Polres Sukabumi telah menaikkan kasus tewasnya NS ke penyidikan. 

Kapolres Sukabumi AKBP Samian mengungkap kenaikan status kasus kematian NS didasari pada dugaan adanya tindak pidana kekerasan dalam kasus tersebut.

AKBP Samian menyebut penyidik juga telah mengantongi beberapa alat bukti terkait dugaan kekerasan yang diterima NS sebelum meninggal dunia.

“Terkait perkara NS kita maraton selama 24 jam melakukan penyelidikan, perkara sudah kita naikkan ke tingkat penyidikan."
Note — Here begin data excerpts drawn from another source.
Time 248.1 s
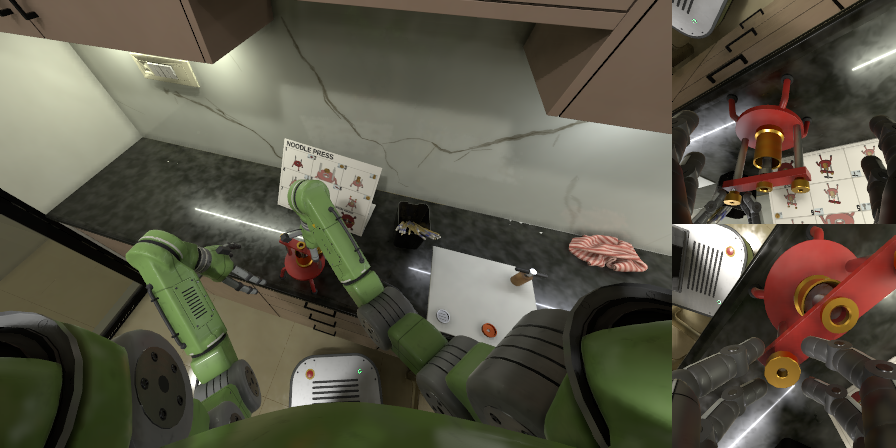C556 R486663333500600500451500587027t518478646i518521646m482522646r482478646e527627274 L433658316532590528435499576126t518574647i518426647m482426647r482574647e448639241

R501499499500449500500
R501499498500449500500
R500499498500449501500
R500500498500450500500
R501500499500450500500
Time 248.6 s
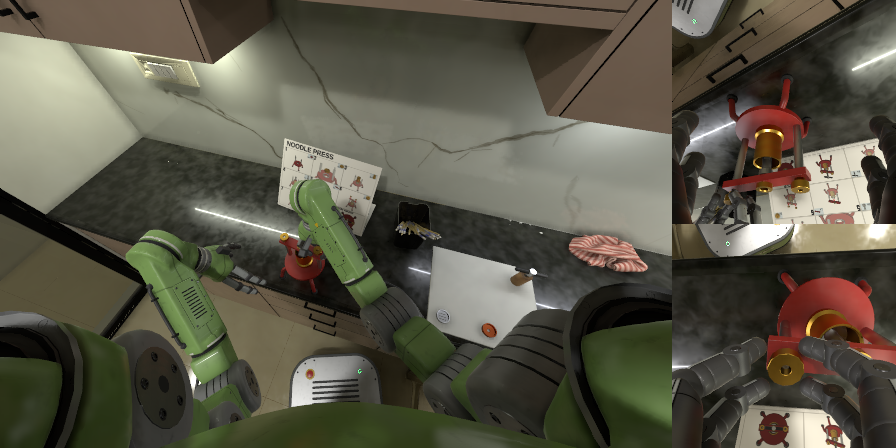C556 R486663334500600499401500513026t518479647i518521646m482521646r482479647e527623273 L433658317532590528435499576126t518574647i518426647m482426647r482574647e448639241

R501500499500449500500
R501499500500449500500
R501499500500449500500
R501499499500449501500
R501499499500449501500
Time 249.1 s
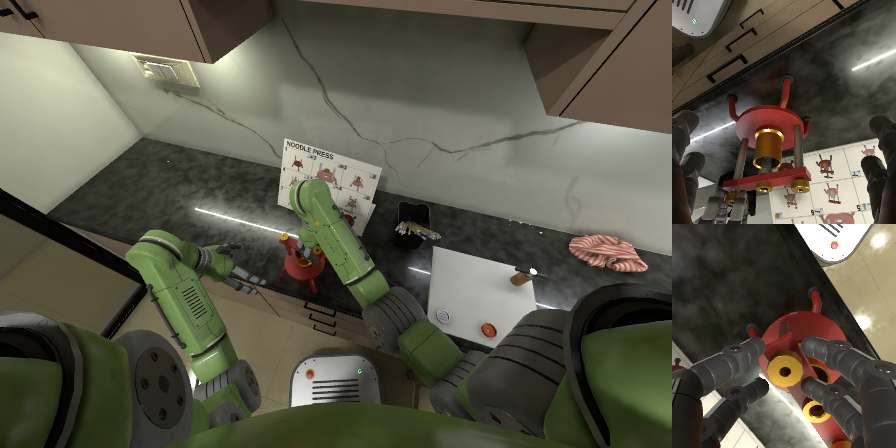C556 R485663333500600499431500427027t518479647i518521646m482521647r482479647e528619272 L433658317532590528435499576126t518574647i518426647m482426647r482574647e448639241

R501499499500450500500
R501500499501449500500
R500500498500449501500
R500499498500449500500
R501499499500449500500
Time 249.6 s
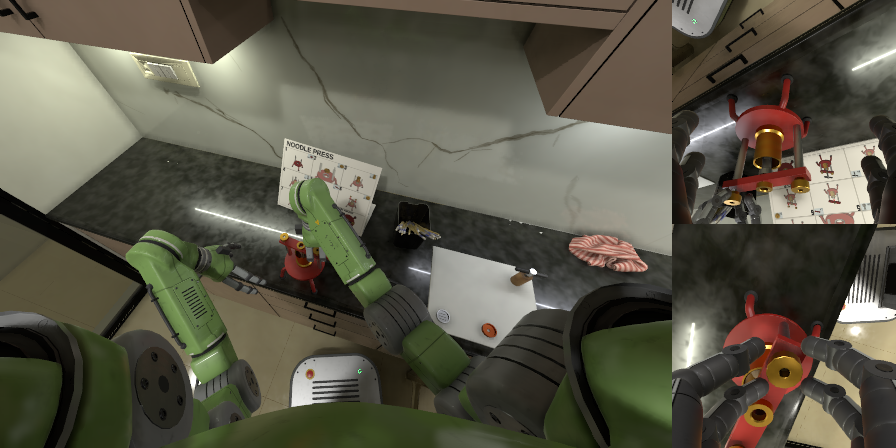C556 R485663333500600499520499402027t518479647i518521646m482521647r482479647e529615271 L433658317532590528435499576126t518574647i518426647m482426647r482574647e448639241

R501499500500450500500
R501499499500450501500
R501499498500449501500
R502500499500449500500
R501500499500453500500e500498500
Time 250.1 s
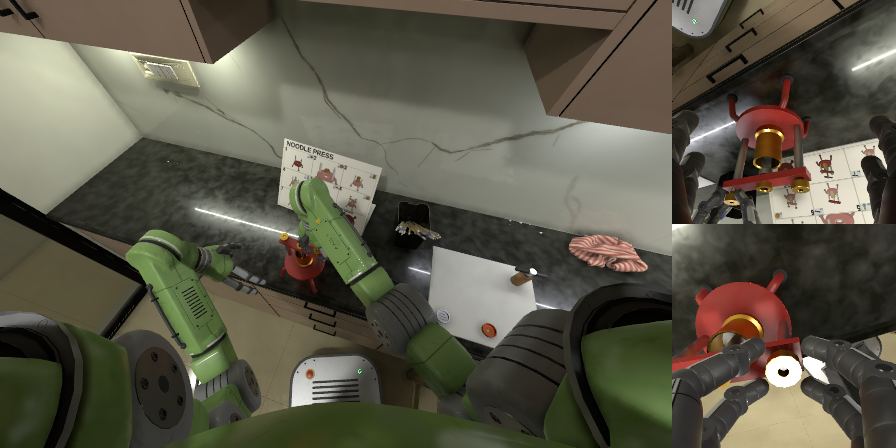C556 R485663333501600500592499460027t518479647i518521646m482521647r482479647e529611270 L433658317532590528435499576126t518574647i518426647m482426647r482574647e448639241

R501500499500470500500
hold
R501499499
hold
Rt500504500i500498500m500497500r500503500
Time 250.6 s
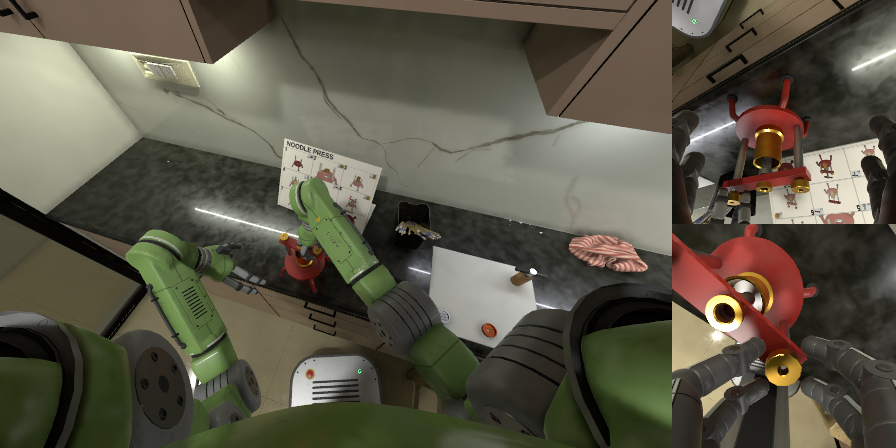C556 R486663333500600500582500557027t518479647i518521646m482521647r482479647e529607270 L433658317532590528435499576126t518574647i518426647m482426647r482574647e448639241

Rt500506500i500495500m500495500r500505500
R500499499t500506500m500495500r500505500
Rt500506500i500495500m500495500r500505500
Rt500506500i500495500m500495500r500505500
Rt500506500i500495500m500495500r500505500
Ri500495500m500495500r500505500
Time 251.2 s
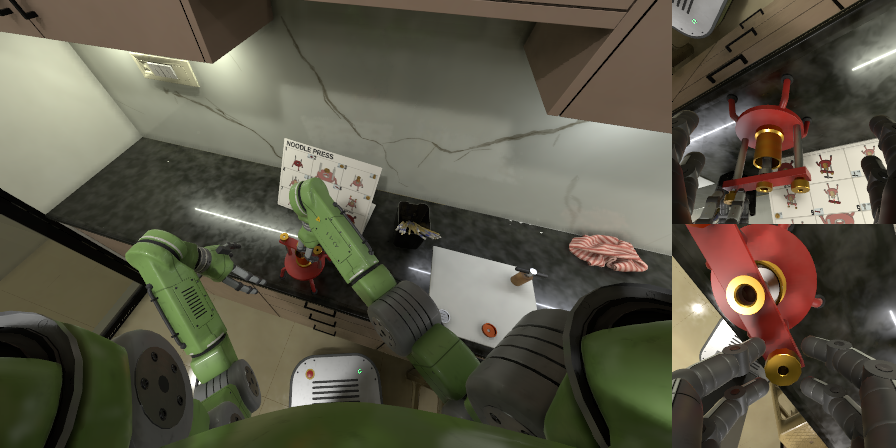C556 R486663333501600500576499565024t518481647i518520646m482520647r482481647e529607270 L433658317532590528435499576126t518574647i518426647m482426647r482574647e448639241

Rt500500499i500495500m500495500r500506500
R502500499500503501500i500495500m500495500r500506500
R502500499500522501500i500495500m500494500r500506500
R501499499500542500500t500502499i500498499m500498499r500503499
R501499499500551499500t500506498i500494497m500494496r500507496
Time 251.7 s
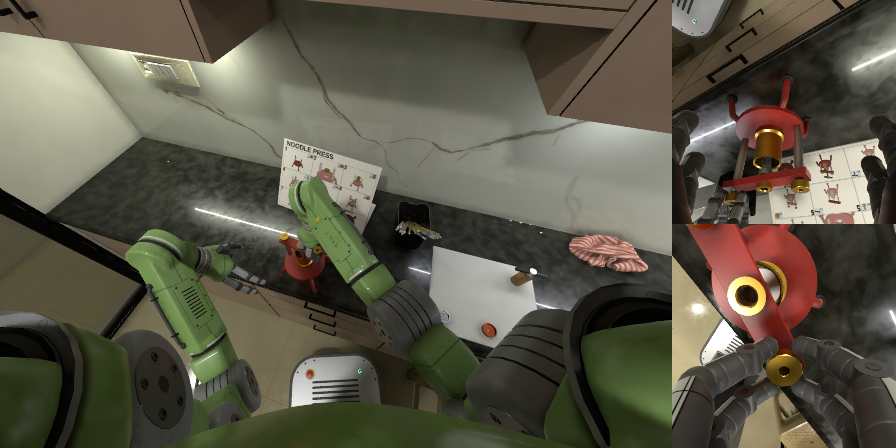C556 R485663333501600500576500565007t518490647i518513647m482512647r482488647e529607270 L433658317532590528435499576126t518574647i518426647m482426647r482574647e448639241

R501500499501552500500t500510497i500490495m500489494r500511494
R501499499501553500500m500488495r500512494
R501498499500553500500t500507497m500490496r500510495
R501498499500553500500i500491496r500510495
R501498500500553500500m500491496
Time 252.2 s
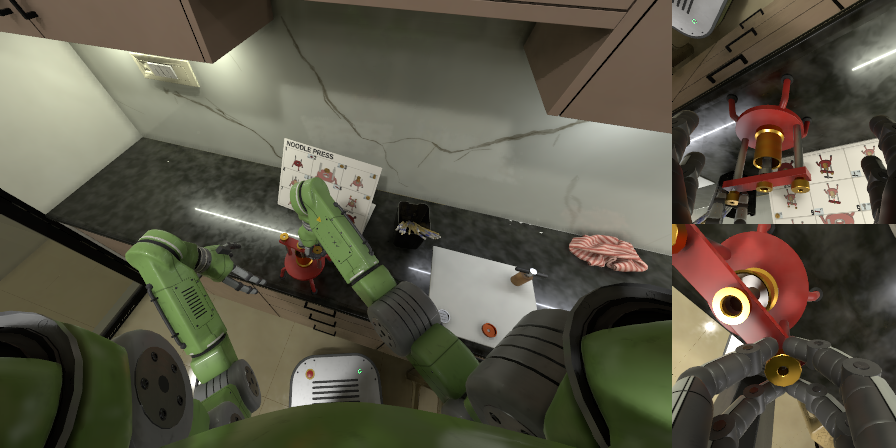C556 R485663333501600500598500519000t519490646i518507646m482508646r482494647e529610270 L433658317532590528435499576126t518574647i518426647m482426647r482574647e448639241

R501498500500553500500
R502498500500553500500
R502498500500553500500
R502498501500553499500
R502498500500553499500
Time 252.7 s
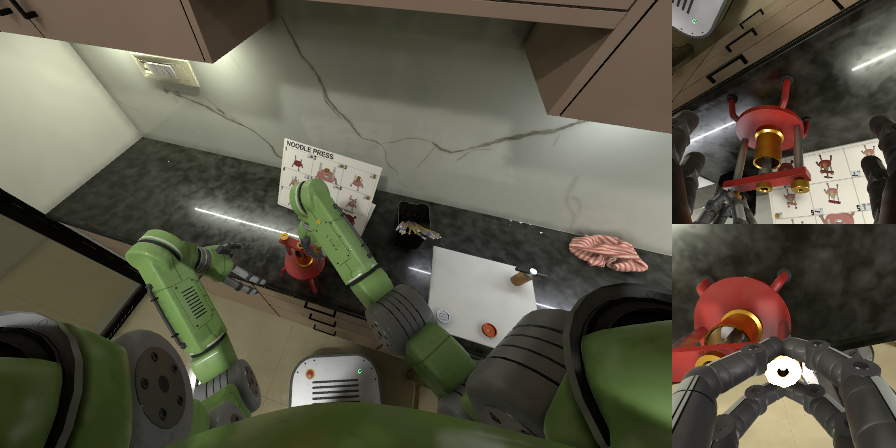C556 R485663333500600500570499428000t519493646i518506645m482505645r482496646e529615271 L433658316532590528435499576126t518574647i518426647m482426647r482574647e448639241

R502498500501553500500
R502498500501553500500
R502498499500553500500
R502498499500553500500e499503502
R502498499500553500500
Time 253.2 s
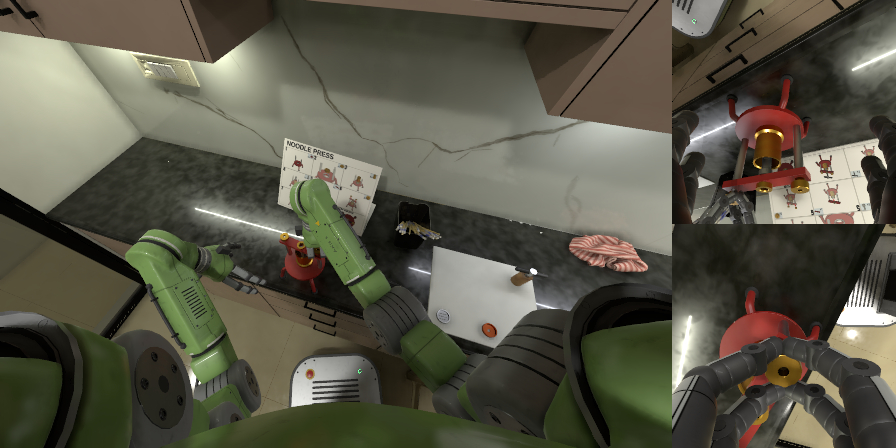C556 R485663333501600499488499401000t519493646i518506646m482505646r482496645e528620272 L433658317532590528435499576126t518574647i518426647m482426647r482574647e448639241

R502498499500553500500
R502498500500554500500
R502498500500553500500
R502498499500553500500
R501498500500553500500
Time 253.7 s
Baca juga: Tabiat Ibu Tiri di Sukabumi yang Aniaya Bocah 12 Tahun, Beda Perlakuan dengan Anak Angkat Disorot

"Karena kita sudah menemukan beberapa alat bukti yang tentunya bisa kita yakini ini ada peristiwa pidana, yaitu pidana dugaan kekerasan, baik fisik maupun psikis terhadap korban (NS),” kata AKBP Samian, dilansir Kompas.com, Senin (23/2/2026).

Sementara itu, TR, ibu tiri NS yang sebelumnya berstatus terlapor, telah menjalani pemeriksaan intensif oleh kepolisian.

Terakhir, AKBP Samian pun memohon dukungan masyarakat agar proses hukum dalam kasus kematian NS ini bisa berjalan independen dan profesional, serta bisa mengedepankan Scientific Crime Investigation.

Kami mohon dukungan agar proses penegakan hukum ini bisa berjalan independen, profesional, dan benar-benar mengedepankan Scientific Crime Investigation,” ujar Samian.

Hingga kini total sudah ada 16 orang saksi yang dimintai keterangan oleh penyidik terkait kematian NS ini.